- North American cover art
- Developer: Unique Development Studios
- Publishers: Activision Fox Interactive
- Designer: Oskar Burman
- Composer: Christina Björklund
- Platform: PlayStation
- Release: NA: 7 June 2001; EU: 29 June 2001;
- Genres: Action, driving
- Modes: Single-player, multiplayer

= World's Scariest Police Chases (video game) =

2001 driving video game

World's Scariest Police Chases is an open world action driving video game developed by Swedish company Unique Development Studios (sv) and co-published by Fox Interactive and Activision for the PlayStation in June 2001. Work on the Dreamcast, PlayStation 2 and PC versions of the game was cancelled, as well as its sequel, titled World's Scariest Police Chases 2: Code Red.

It is a video game adaptation of the eponymous television series that was later renamed to World's Wildest Police Videos.
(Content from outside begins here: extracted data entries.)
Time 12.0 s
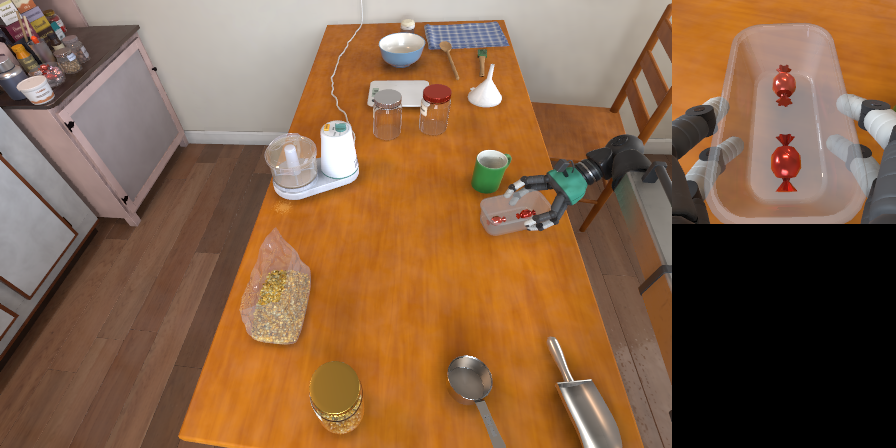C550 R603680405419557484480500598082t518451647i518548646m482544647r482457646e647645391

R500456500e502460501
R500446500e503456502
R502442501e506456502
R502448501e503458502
The player takes on the role of a police officer whose job is to fight crime by chasing criminals throughout the fictional city of Ashland and apprehending them. The game includes several different gameplay modes, with a two-player multiplayer mode also available.

== Gameplay ==
The game includes 20 missions in Single Mission mode (career mode). The player can initiate a pursuit of a criminal, search and capture suspects, start a race to a target, escort VIPs, make a police intervention, provide assistance. The game's action is narrated by John Bunnell. The game includes more than 50 kilometres of roads and highways with varying weather conditions and weather effects such as rain, fog, lightning, etc. The gameplay takes place at night or during the day. The player has a choice of 13 vehicles with different driving capabilities and different weapons, including shotguns, grenades or light anti-tank weapons, which can only be used while driving. The game allows the player to enter cheat codes that alter gameplay. The player is able to watch a replay, during which they can set the camera angles.
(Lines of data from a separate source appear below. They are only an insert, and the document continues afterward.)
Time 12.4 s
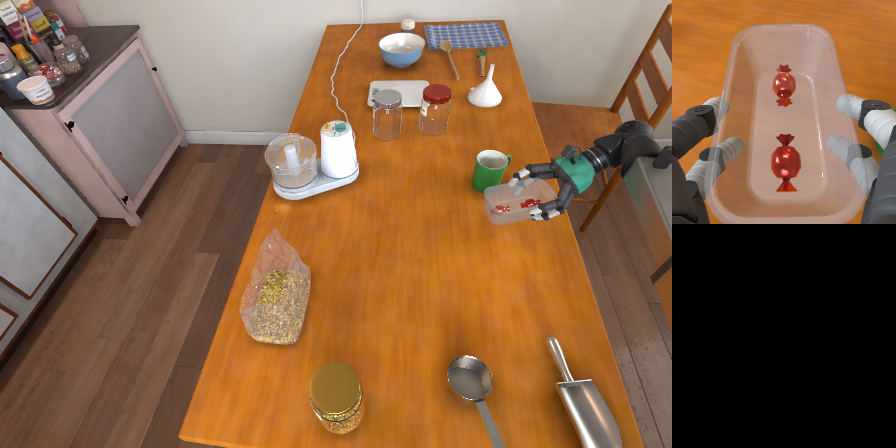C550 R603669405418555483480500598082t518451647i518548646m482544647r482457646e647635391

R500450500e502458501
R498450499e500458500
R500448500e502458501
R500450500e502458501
A minimap is displayed in the bottom left corner (the full map is available in the pause menu), which shows the current position of the player and the target vehicle. Next to the map on the right are indicators of the opponent. In the top left corner is the damage indicator for the player's vehicle, and in the top right corner is a frame with a weapon indicator.

=== Game modes ===
The game features two side game modes: Pursuit mode and Free Patrol.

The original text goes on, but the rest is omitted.